Advertisement

MIDEAST : Big Win Puts Israeli Union Chief on Every Dance Card

Share
TIMES STAFF WRITER

Defeated by labor-union bureaucrats on reform of Israel’s health insurance system, Haim Ramon quit as health minister, challenged the old guard in union elections and this week won a victory likely to shape Israeli politics for the next decade.

Expelled last month by the governing Labor Party as a traitor for challenging its control of the Histadrut, the union federation, Ramon found himself being courted Thursday by Prime Minister Yitzhak Rabin, wooed by other politicians as the country’s new powerbroker and described by commentators as the person who will set the country’s future agenda.

Although he campaigned for less than a month, Ramon’s ticket managed to win 47% of the votes in the Histadrut elections, overwhelming the Labor candidates who received only 33% and lost control of an institution the party had led since its founding 73 years ago.

Advertisement

So stunning was his victory over the Labor Party in the union elections that Ramon, 44, immediately emerged as the leading candidate for the premiership when Rabin, 72, steps down, perhaps in two years and certainly in six. Labor scrambled quickly to bring him back into the party ranks.

“Haim Ramon will return to his natural place, the Labor Party, but it will be a completely different party as a result of his victory,” said Avraham Burg, a leading liberal in the party. “A new revolution has started in Labor . . . and there is a new agenda in the state of Israel--a social one.”

The implications of the Ramon victory are far-reaching:

* To take on the Labor Party leadership--Rabin, Foreign Minister Shimon Peres and even old friends such as Burg--Ramon drew support from the leftist Meretz Party and the religious party Shas in a coalition.

* Some Labor leaders fear Ramon might be tempted to form such a coalition for the next parliamentary elections if he is not readmitted to the party or if Labor fails to change to his liking. Some triumphant Ramon supporters assert that this is precisely what he should do--form a new party focused on new issues.

* A new generation--men and women, like Ramon, in their 40s--are preparing to assume leadership of the country, pushing aside what is now called the “lost generation” of politicians who have been waiting for a decade and longer for Rabin, Peres and others to retire.
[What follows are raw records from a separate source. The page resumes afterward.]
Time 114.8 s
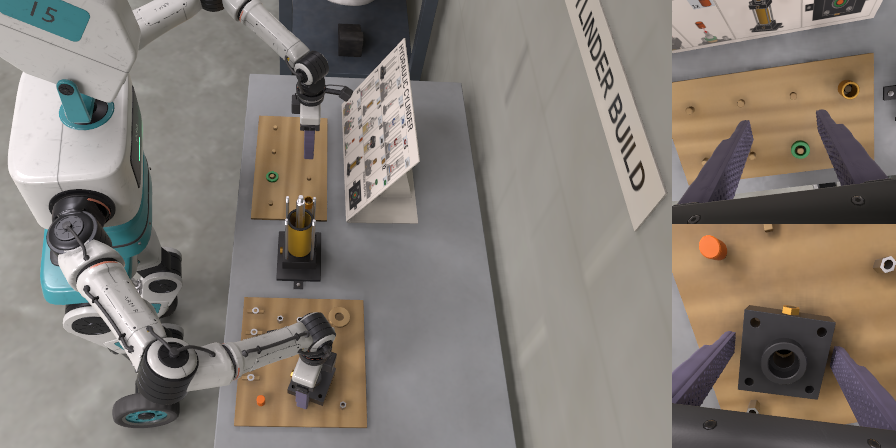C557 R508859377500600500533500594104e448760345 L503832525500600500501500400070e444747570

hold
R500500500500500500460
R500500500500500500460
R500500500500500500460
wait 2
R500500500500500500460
* A prominent dove when he was in the Labor Party, Ramon demonstrated that more than 80% of the country--the combined total of votes for his ticket, the Labor Party and the Communists--favor Israel’s efforts to reach peace with its Arab neighbors. The opposition Likud Party and its right-wing allies polled only 18% of the votes, down from 27% at the last union election.

Advertisement

* Likud Chairman Benjamin Netanyahu will face new challenges to his leadership within his party, not only because it has lost much of the ground it had gained in previous Histadrut elections, but also because it has not been building the broader electoral support that would return it to power.

“We saw an amazing thing--the whole nation standing up together, religious and secular, Jews and Arabs, intellectuals and working people,” Ramon said of his victory. “It was a development I could not have imagined. . . . This is the coalition the Labor Party has dreamed of for years.”

Ramon, a lawyer by training, will become secretary general of the Histadrut. With 1.6 million members, it represents about 67% of Israeli workers. More than that, it owns many of Israel’s major companies, runs its largest health care and sports programs and provides so many services that it is almost governmental in character.